ADQL evolution: OFFSET?
Gerard Lemson
glemson1 at jhu.edu
Mon Jan 11 23:29:31 CET 2016
Hi Tom
> -----Original Message-----
> From: dal-bounces at ivoa.net [mailto:dal-bounces at ivoa.net] On Behalf Of Tom
> McGlynn (NASA/GSFC Code 660.1)
> Sent: Monday, January 11, 2016 3:30 PM
> To: dal at ivoa.net
> Subject: Re: ADQL evolution: OFFSET?
>
> In this discussion it seems to be implicit than using an ORDER BY expression
> ensures that the rows will be returned in some defined order. While that is a
> necessary condition it is not sufficient. The value of the expression must be
> unique in each row to guarantee a fixed ordering.
Yes, that is true. A unique (set of) column(s) would need to be included.
> Given this below are a few cogitations on the idea of whether we should couple
> OFFSET and ORDER BY.
>
> - So why do we want to have the OFFSET explicitly tied to an ORDER BY?
>
> If we want to guarantee that we can do pagination correctly, this won't do it.
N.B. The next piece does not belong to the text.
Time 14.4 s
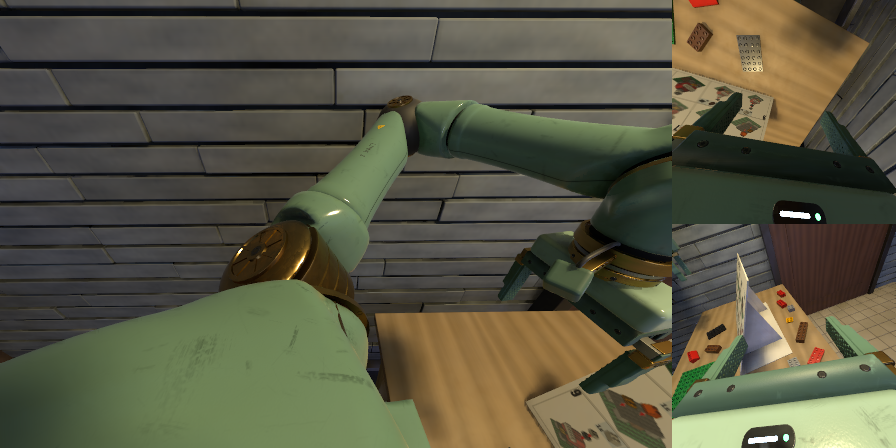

> If we want to enable users to do pagaination correctly they will still need to
> carefully pick the expression they use in the order by clause. So it's not really
> much easier.
No, but it is still tied to an ORDER BY.
>
> - Are there costs to requiring order by?
>
> Order by's can dramatically slow down queries, so it's not entirely free. Since
> some static databases actually do return rows in a consistent order (for a given
> query), this could be a performance hit.
Often depends on the content of the cache. If someone just ran a query that put some rows in cache, the DB may decide to start returning those while retrieving other rows from disk. But it is true I suppose that 'order by' a non-unique column can cause different orders.
I am curious to the use case for 'OFFSET number' without ORDER BY.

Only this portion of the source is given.